All Models Are Wrong But Some Models Are Useful

Modelling (and I'm not talking about the catwalk variety!) is a long-standing method used to understand processes and phenomena. Astronomers created intricate mechanical models of the solar system, called orreries, to better understand how the planets moved relative to each other. For centuries boat builders used carefully made scale models to get the right "lines" for a hull and to test how they would behave in the water. Architects still construct scale models of major buildings to show what they will look like.

These models are all simplifications of the actual phenomena. Orreries usually assume that the planets travel in circular orbits instead of ellipses and boat models rarely have the fine detail of the planks. But these models can still be valuable. The well known industrial statistician George Box put it well when he said "all models are wrong but some models are useful".

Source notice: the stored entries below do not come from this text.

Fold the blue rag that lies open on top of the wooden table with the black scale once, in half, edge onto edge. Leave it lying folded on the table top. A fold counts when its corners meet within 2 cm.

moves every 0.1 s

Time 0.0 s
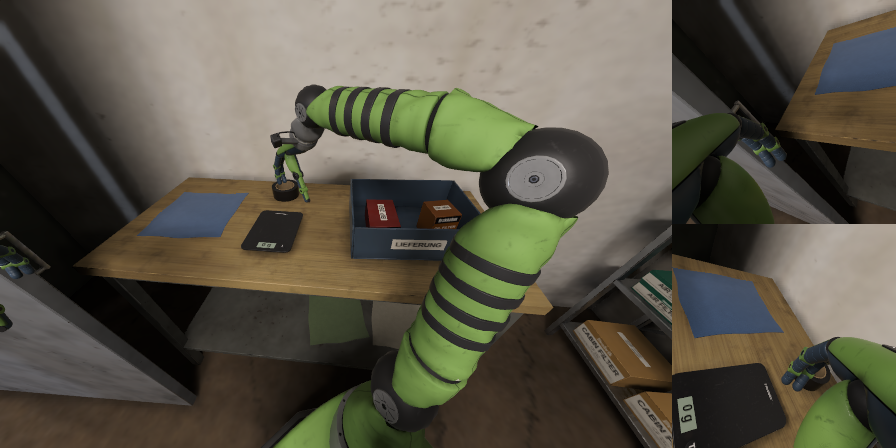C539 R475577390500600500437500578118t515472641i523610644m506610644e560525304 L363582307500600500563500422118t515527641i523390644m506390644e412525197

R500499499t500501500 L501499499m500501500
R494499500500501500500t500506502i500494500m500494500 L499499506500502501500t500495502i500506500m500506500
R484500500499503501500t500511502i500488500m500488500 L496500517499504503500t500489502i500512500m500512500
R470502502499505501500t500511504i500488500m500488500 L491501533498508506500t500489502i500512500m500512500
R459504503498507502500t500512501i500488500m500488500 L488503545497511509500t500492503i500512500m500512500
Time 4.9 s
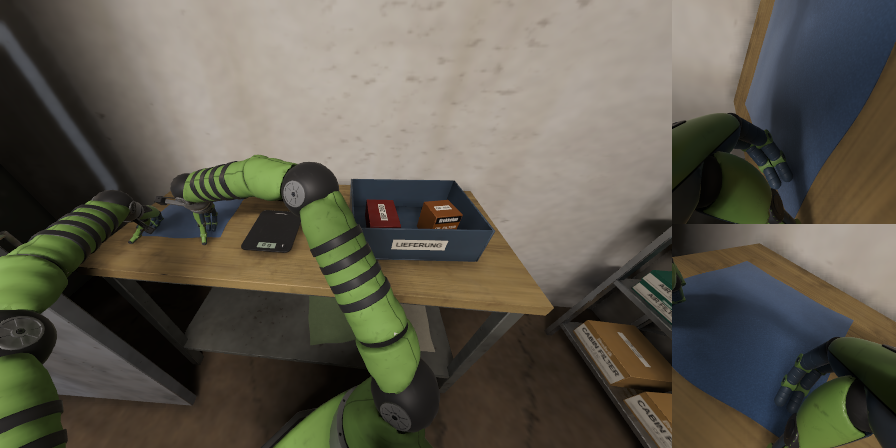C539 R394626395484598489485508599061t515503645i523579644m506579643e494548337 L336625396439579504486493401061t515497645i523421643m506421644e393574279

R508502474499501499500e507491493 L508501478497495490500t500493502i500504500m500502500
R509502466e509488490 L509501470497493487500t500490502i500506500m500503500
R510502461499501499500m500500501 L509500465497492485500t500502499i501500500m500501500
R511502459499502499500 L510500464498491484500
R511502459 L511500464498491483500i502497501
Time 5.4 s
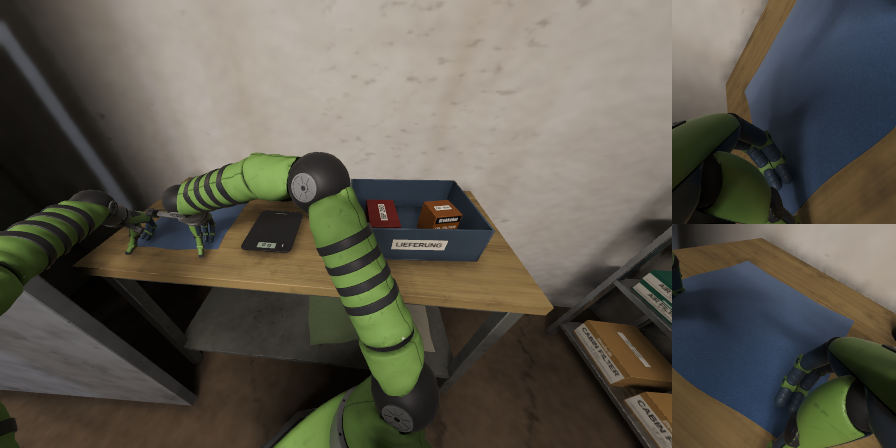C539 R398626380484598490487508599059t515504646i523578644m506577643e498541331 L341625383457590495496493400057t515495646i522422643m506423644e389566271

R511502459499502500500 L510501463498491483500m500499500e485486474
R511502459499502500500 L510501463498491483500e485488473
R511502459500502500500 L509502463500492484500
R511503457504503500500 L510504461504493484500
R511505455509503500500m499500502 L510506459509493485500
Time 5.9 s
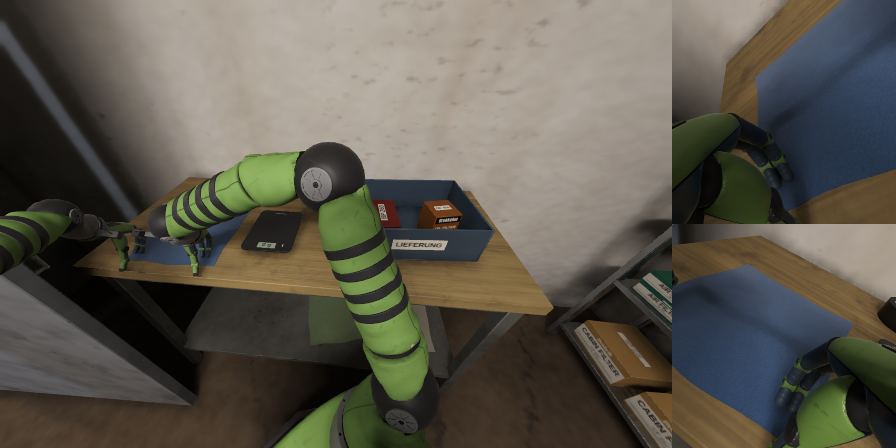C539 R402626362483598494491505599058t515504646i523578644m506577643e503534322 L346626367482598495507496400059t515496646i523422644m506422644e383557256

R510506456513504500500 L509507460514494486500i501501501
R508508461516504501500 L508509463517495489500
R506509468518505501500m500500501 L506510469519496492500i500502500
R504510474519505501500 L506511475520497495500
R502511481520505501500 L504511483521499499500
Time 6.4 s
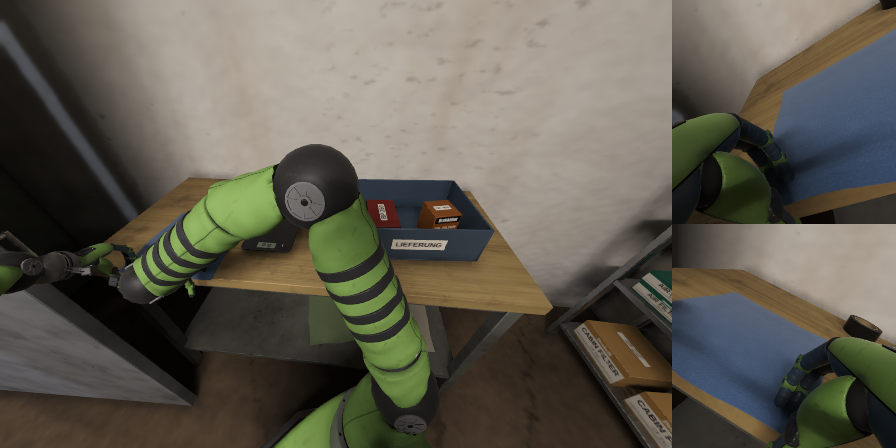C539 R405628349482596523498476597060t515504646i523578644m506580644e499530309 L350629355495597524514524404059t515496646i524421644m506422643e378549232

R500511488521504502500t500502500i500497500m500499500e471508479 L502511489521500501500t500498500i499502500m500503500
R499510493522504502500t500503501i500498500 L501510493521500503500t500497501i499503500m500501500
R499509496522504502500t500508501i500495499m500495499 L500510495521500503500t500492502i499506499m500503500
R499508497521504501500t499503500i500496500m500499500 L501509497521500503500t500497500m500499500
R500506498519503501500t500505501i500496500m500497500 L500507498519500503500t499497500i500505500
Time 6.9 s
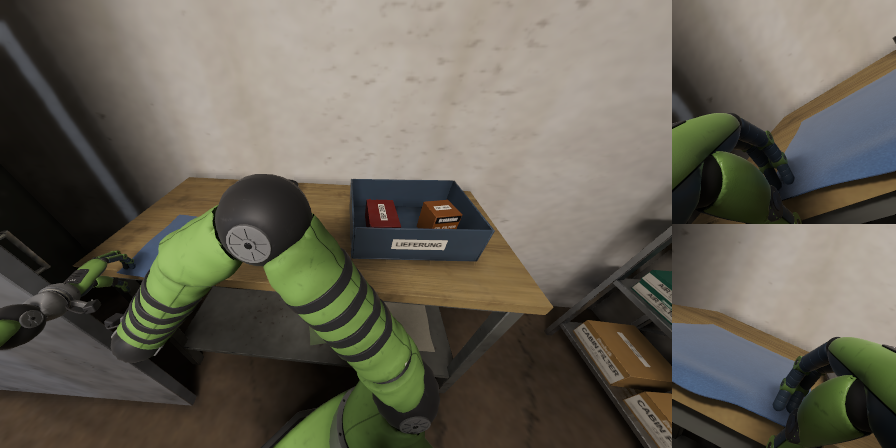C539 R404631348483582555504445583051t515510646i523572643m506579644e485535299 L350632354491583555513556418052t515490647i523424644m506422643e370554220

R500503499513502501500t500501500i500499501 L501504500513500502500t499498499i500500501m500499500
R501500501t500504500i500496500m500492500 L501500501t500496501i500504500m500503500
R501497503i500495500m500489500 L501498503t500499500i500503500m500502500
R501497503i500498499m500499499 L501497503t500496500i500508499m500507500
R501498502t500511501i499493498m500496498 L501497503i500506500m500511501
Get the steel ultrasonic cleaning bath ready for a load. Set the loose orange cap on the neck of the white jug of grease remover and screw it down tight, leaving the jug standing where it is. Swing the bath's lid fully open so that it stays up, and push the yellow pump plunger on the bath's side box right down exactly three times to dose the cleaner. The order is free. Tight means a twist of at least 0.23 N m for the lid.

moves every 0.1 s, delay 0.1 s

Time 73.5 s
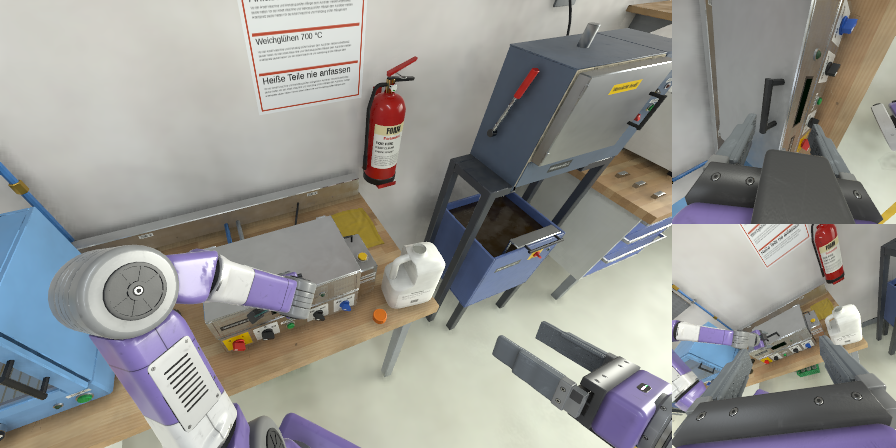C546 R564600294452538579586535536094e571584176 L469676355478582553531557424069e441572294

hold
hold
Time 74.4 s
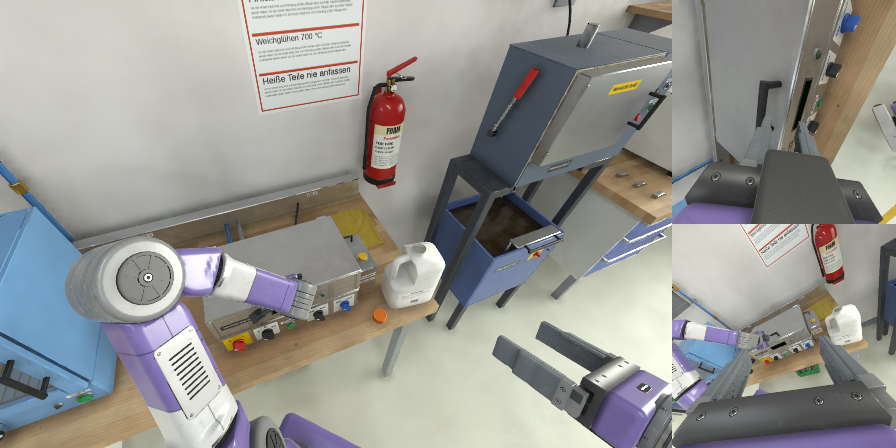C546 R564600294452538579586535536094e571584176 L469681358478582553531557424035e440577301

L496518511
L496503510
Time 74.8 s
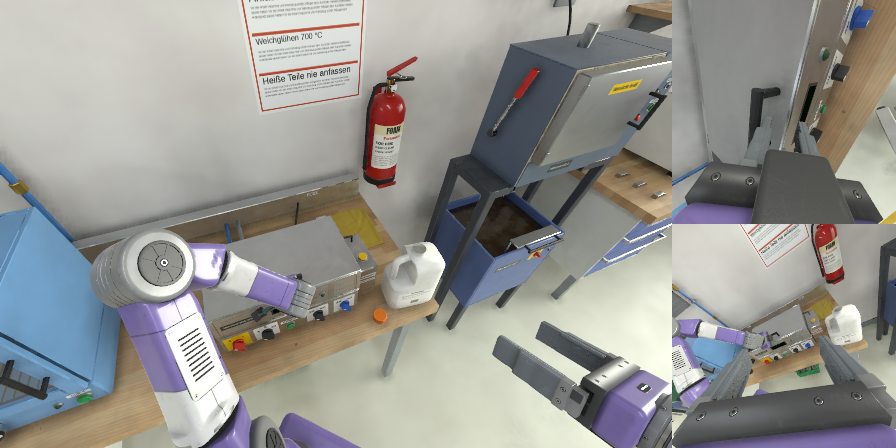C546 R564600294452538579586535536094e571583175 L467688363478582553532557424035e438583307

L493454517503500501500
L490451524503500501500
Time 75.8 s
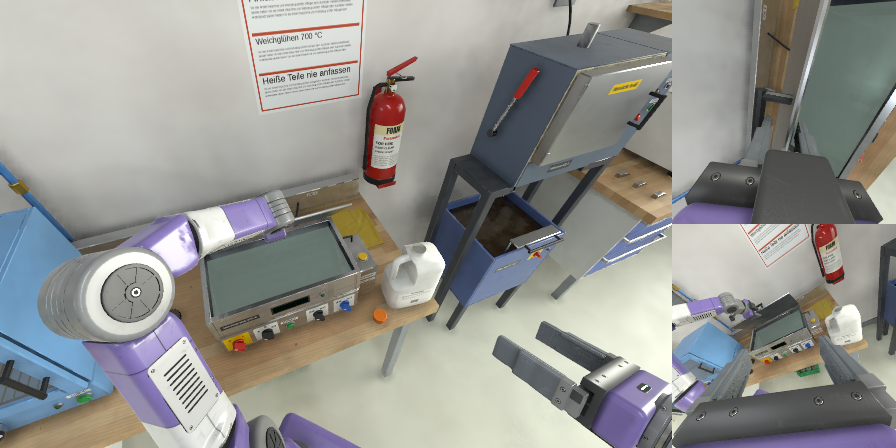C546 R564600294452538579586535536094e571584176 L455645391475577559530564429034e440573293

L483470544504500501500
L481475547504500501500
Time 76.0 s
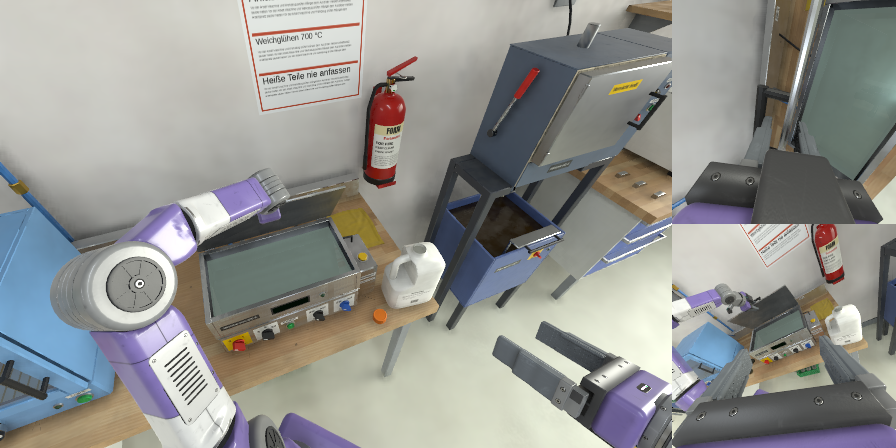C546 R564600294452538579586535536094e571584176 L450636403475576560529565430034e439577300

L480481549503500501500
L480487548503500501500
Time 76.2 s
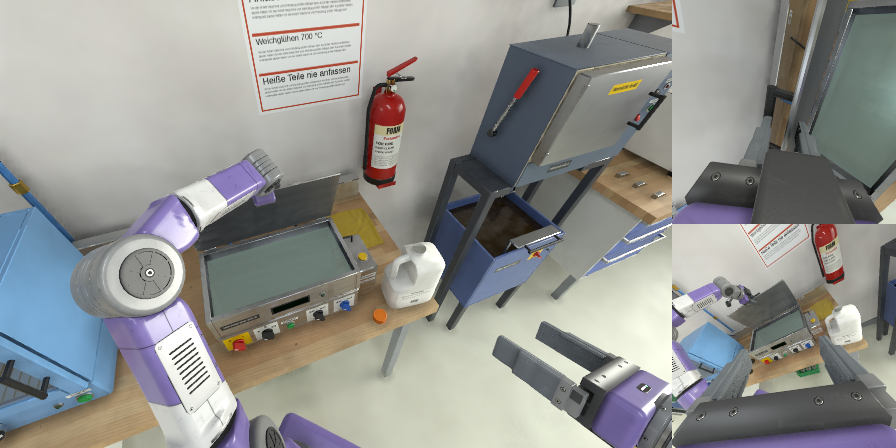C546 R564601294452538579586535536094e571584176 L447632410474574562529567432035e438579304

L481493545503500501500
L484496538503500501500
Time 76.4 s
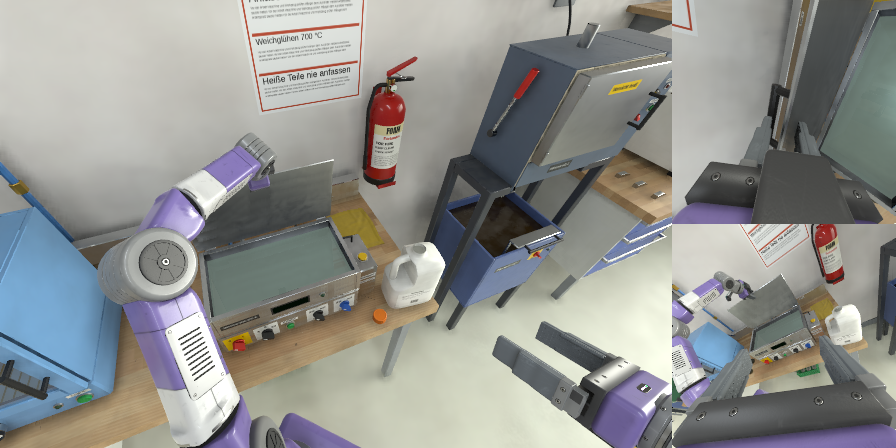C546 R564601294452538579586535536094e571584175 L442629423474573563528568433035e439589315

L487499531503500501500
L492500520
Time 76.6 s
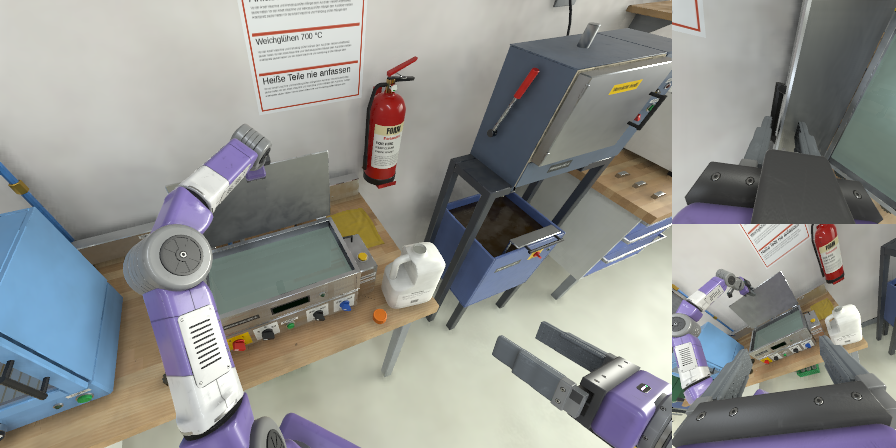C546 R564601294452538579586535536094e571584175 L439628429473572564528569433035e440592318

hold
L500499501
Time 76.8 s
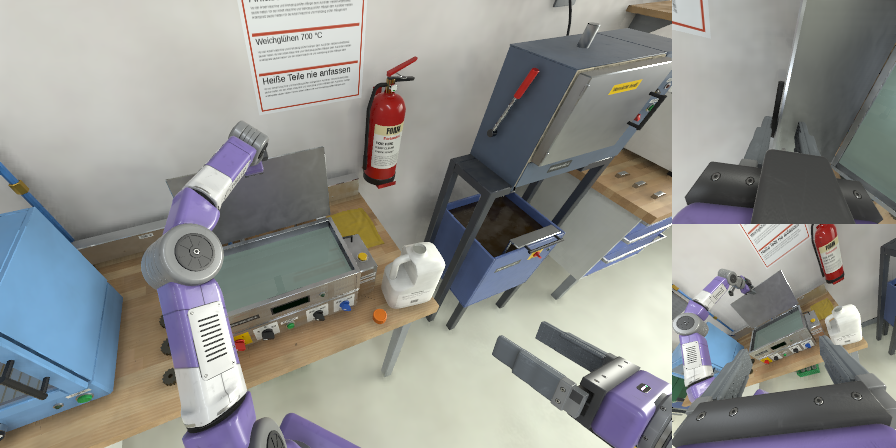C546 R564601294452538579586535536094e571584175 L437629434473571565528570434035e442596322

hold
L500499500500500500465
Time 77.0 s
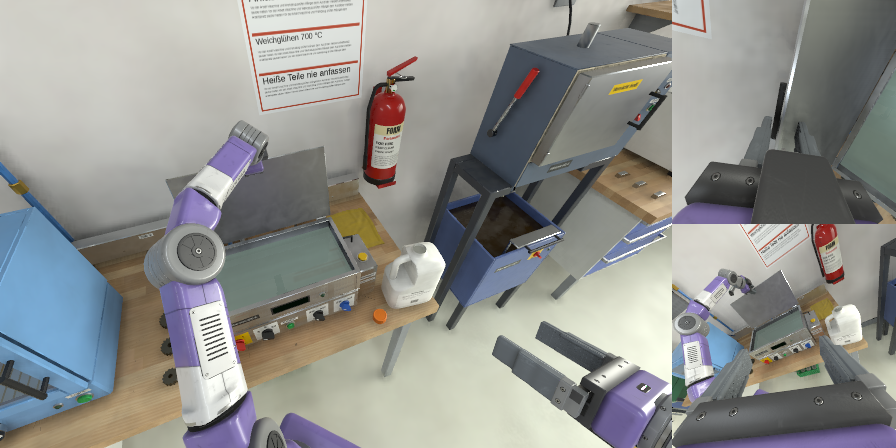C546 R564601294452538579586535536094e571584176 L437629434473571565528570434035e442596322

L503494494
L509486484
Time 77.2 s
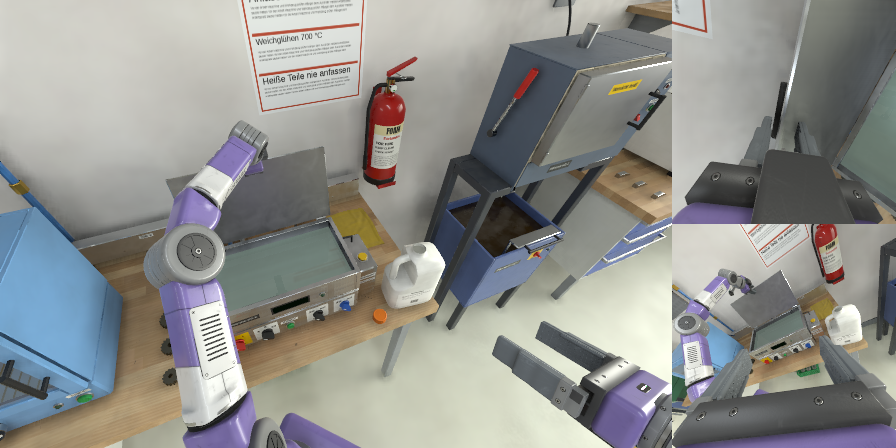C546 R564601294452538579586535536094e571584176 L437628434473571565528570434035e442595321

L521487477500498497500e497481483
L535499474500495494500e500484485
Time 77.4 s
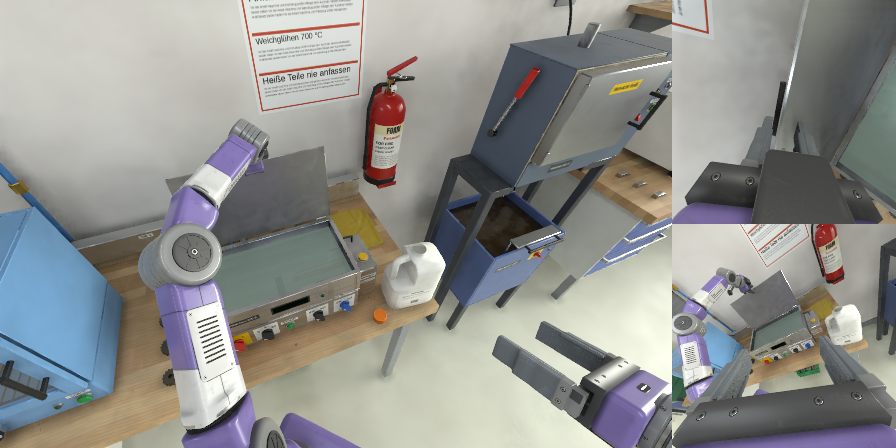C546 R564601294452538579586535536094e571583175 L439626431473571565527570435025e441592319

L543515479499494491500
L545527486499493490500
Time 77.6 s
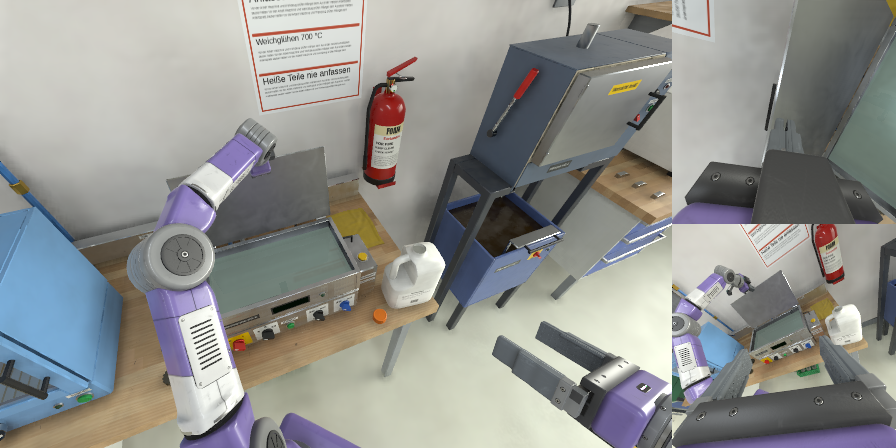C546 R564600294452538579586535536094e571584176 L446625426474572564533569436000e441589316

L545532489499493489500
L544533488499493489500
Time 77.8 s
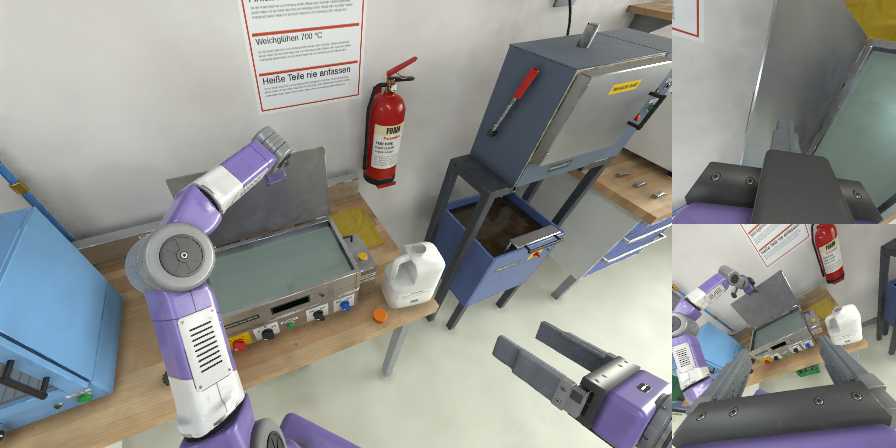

Today, most models are computer based and ideally use sound mathematical theory. The crash testing of motor vehicles is an example of this, that has affected all our lives. In the past, actual pre-production vehicles were tested by crashing them into barriers. This was time-consuming and very expensive, meaning that only a few tests would be done. Today, mathematical models on high-speed computers are used to simulate how a car might behave in a crash. This requires detailed equations for how each body panel may deflect or tear, how each weld might withstand the stress and how each mass might move. The result has exquisite detail on how the car might absorb a crash and how great the forces on the occupants might be. This detail has led to much safer cars, while at the same time reducing their weight by putting strength exactly where it is needed. This has the additional environmental benefit of reducing fuel consumption.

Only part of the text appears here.